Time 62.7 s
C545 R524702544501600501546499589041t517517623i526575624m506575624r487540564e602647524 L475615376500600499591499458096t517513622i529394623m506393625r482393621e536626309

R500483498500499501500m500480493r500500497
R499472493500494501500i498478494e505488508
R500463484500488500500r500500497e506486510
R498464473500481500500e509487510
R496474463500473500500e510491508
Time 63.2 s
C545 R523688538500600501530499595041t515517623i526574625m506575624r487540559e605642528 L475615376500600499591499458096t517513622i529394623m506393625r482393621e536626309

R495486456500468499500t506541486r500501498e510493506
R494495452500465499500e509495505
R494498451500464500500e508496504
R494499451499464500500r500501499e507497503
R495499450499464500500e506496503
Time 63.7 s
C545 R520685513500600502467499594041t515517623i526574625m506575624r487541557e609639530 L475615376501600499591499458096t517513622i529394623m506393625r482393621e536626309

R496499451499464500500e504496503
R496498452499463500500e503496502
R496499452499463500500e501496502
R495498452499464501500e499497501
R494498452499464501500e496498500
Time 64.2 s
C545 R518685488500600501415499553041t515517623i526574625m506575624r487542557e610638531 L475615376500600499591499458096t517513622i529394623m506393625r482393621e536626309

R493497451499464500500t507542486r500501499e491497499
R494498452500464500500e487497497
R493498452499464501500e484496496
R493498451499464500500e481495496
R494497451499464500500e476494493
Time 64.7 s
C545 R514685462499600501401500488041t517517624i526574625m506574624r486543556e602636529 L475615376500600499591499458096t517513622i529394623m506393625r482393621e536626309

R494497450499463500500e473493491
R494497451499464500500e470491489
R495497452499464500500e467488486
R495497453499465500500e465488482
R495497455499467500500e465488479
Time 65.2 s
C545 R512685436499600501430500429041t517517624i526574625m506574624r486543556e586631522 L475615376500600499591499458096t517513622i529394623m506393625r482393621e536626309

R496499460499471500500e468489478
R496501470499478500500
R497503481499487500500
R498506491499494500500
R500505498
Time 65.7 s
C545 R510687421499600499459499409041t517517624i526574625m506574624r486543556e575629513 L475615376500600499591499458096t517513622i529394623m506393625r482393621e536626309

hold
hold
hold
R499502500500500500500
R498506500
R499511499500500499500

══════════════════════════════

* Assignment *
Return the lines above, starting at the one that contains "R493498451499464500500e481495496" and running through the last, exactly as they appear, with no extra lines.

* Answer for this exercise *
R493498451499464500500e481495496
R494497451499464500500e476494493
Time 64.7 s
C545 R514685462499600501401500488041t517517624i526574625m506574624r486543556e602636529 L475615376500600499591499458096t517513622i529394623m506393625r482393621e536626309

R494497450499463500500e473493491
R494497451499464500500e470491489
R495497452499464500500e467488486
R495497453499465500500e465488482
R495497455499467500500e465488479
Time 65.2 s
C545 R512685436499600501430500429041t517517624i526574625m506574624r486543556e586631522 L475615376500600499591499458096t517513622i529394623m506393625r482393621e536626309

R496499460499471500500e468489478
R496501470499478500500
R497503481499487500500
R498506491499494500500
R500505498
Time 65.7 s
C545 R510687421499600499459499409041t517517624i526574625m506574624r486543556e575629513 L475615376500600499591499458096t517513622i529394623m506393625r482393621e536626309

hold
hold
hold
R499502500500500500500
R498506500
R499511499500500499500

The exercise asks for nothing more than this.